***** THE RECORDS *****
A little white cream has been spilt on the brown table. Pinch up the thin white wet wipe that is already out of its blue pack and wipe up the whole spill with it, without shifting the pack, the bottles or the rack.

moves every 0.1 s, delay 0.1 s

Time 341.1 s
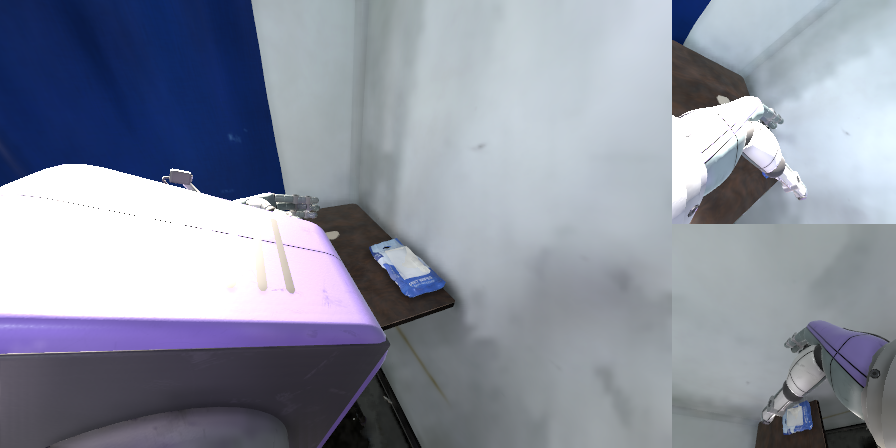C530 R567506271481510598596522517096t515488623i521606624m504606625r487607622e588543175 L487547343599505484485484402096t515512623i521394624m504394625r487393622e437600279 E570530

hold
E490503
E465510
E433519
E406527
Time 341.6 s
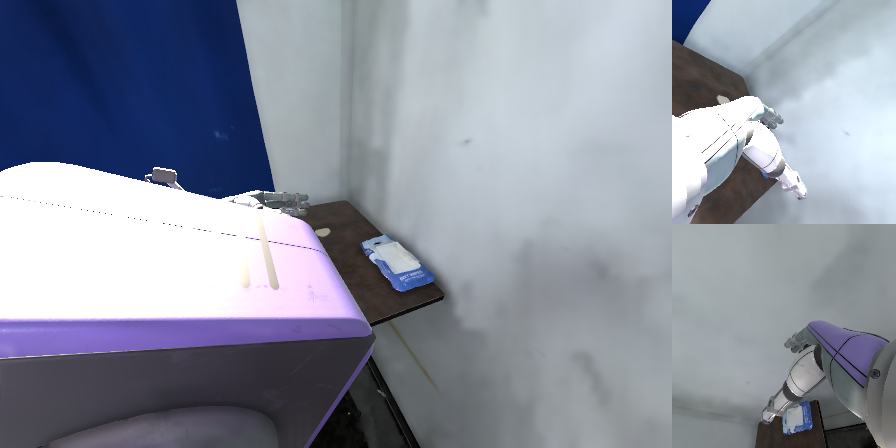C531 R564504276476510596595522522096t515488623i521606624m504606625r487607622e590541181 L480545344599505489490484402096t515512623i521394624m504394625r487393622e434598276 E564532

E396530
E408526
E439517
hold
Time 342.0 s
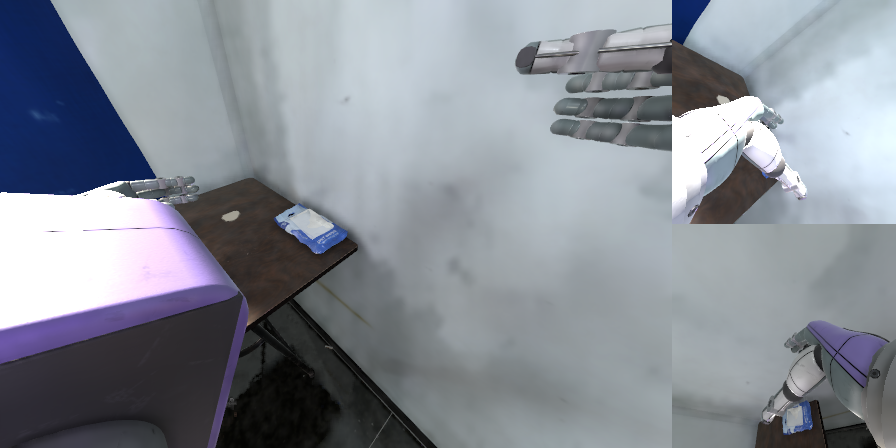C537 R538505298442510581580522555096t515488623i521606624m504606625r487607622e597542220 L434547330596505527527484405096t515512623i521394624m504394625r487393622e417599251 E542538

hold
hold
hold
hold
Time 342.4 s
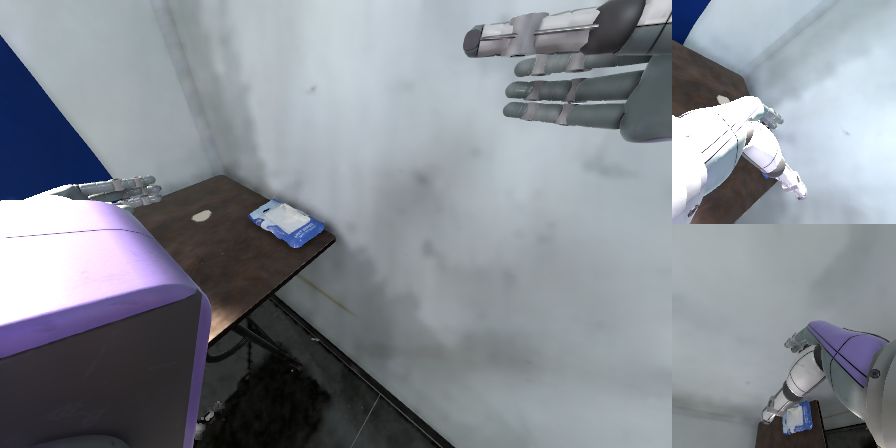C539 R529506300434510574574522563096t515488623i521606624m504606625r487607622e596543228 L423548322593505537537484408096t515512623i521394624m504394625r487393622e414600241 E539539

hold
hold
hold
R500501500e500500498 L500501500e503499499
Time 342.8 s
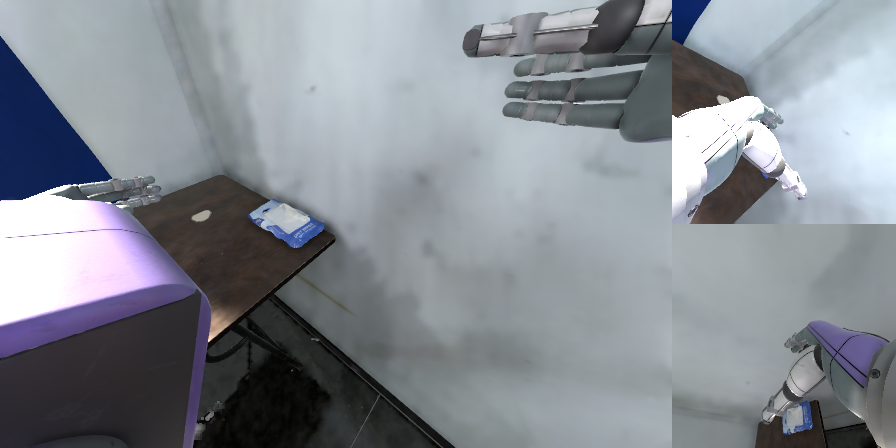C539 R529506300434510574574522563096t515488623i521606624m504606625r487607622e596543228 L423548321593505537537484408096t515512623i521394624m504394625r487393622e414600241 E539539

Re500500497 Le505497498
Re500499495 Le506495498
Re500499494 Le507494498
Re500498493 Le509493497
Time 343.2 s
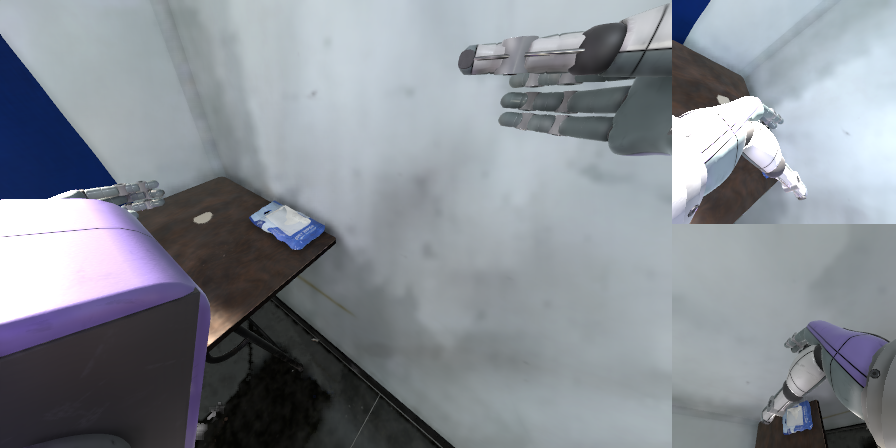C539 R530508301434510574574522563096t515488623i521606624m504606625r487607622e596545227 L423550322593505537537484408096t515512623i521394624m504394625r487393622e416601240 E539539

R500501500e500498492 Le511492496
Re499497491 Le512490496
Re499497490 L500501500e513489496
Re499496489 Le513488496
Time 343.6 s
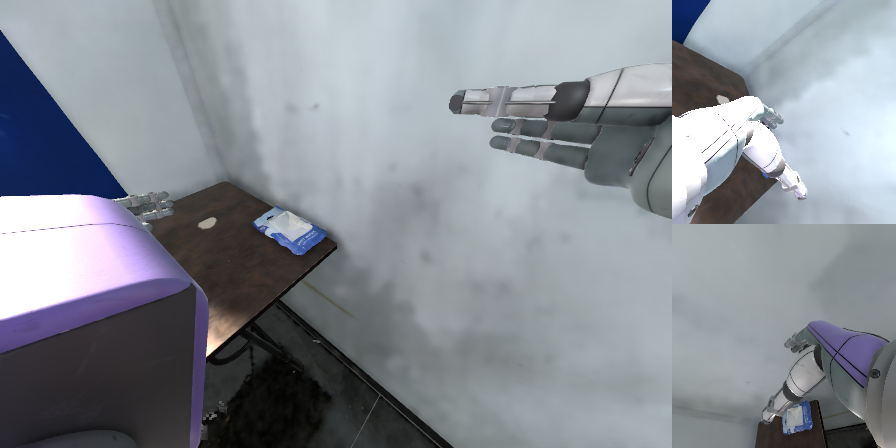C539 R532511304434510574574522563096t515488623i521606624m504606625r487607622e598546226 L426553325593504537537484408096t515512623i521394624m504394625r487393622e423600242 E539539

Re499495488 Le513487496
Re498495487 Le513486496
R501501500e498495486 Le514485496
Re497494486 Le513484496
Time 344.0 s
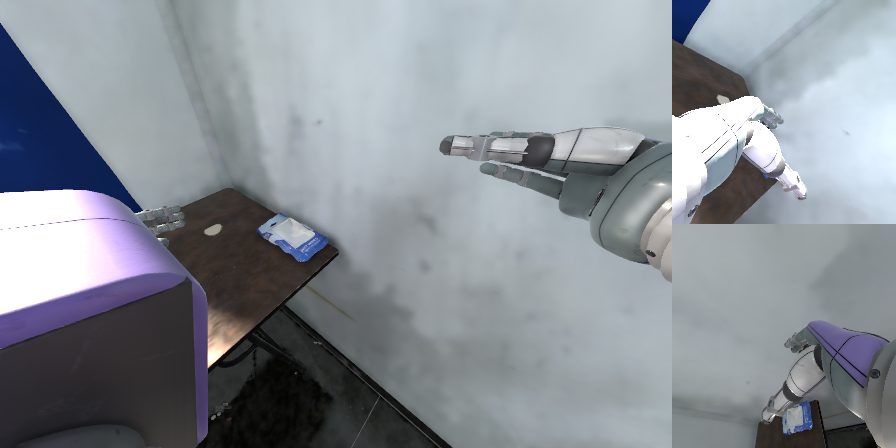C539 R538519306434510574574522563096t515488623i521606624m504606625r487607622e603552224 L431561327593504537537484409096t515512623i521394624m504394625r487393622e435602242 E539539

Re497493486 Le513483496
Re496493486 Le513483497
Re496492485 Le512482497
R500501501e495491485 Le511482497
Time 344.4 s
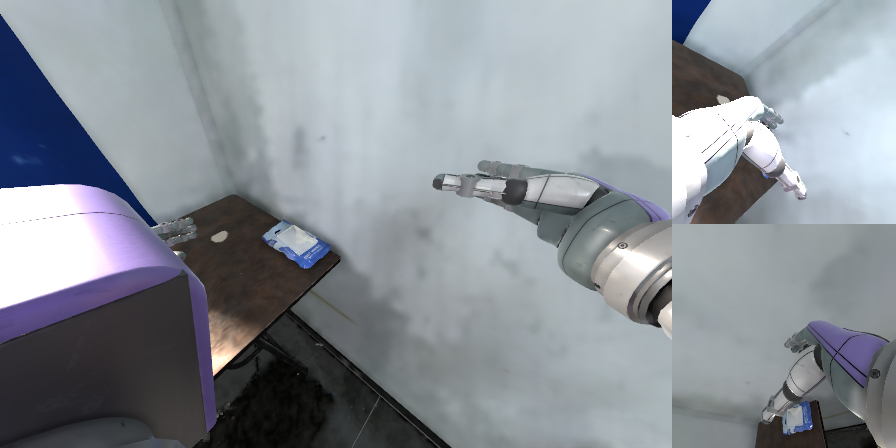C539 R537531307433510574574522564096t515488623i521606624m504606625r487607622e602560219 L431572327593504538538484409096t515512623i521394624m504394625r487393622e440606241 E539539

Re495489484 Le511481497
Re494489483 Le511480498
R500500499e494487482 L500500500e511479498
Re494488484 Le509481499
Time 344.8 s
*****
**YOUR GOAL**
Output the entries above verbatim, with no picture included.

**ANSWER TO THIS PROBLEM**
A little white cream has been spilt on the brown table. Pinch up the thin white wet wipe that is already out of its blue pack and wipe up the whole spill with it, without shifting the pack, the bottles or the rack.

moves every 0.1 s, delay 0.1 s

Time 341.1 s
C530 R567506271481510598596522517096t515488623i521606624m504606625r487607622e588543175 L487547343599505484485484402096t515512623i521394624m504394625r487393622e437600279 E570530

hold
E490503
E465510
E433519
E406527
Time 341.6 s
C531 R564504276476510596595522522096t515488623i521606624m504606625r487607622e590541181 L480545344599505489490484402096t515512623i521394624m504394625r487393622e434598276 E564532

E396530
E408526
E439517
hold
Time 342.0 s
C537 R538505298442510581580522555096t515488623i521606624m504606625r487607622e597542220 L434547330596505527527484405096t515512623i521394624m504394625r487393622e417599251 E542538

hold
hold
hold
hold
Time 342.4 s
C539 R529506300434510574574522563096t515488623i521606624m504606625r487607622e596543228 L423548322593505537537484408096t515512623i521394624m504394625r487393622e414600241 E539539

hold
hold
hold
R500501500e500500498 L500501500e503499499
Time 342.8 s
C539 R529506300434510574574522563096t515488623i521606624m504606625r487607622e596543228 L423548321593505537537484408096t515512623i521394624m504394625r487393622e414600241 E539539

Re500500497 Le505497498
Re500499495 Le506495498
Re500499494 Le507494498
Re500498493 Le509493497
Time 343.2 s
C539 R530508301434510574574522563096t515488623i521606624m504606625r487607622e596545227 L423550322593505537537484408096t515512623i521394624m504394625r487393622e416601240 E539539

R500501500e500498492 Le511492496
Re499497491 Le512490496
Re499497490 L500501500e513489496
Re499496489 Le513488496
Time 343.6 s
C539 R532511304434510574574522563096t515488623i521606624m504606625r487607622e598546226 L426553325593504537537484408096t515512623i521394624m504394625r487393622e423600242 E539539

Re499495488 Le513487496
Re498495487 Le513486496
R501501500e498495486 Le514485496
Re497494486 Le513484496
Time 344.0 s
C539 R538519306434510574574522563096t515488623i521606624m504606625r487607622e603552224 L431561327593504537537484409096t515512623i521394624m504394625r487393622e435602242 E539539

Re497493486 Le513483496
Re496493486 Le513483497
Re496492485 Le512482497
R500501501e495491485 Le511482497
Time 344.4 s
C539 R537531307433510574574522564096t515488623i521606624m504606625r487607622e602560219 L431572327593504538538484409096t515512623i521394624m504394625r487393622e440606241 E539539

Re495489484 Le511481497
Re494489483 Le511480498
R500500499e494487482 L500500500e511479498
Re494488484 Le509481499
Time 344.8 s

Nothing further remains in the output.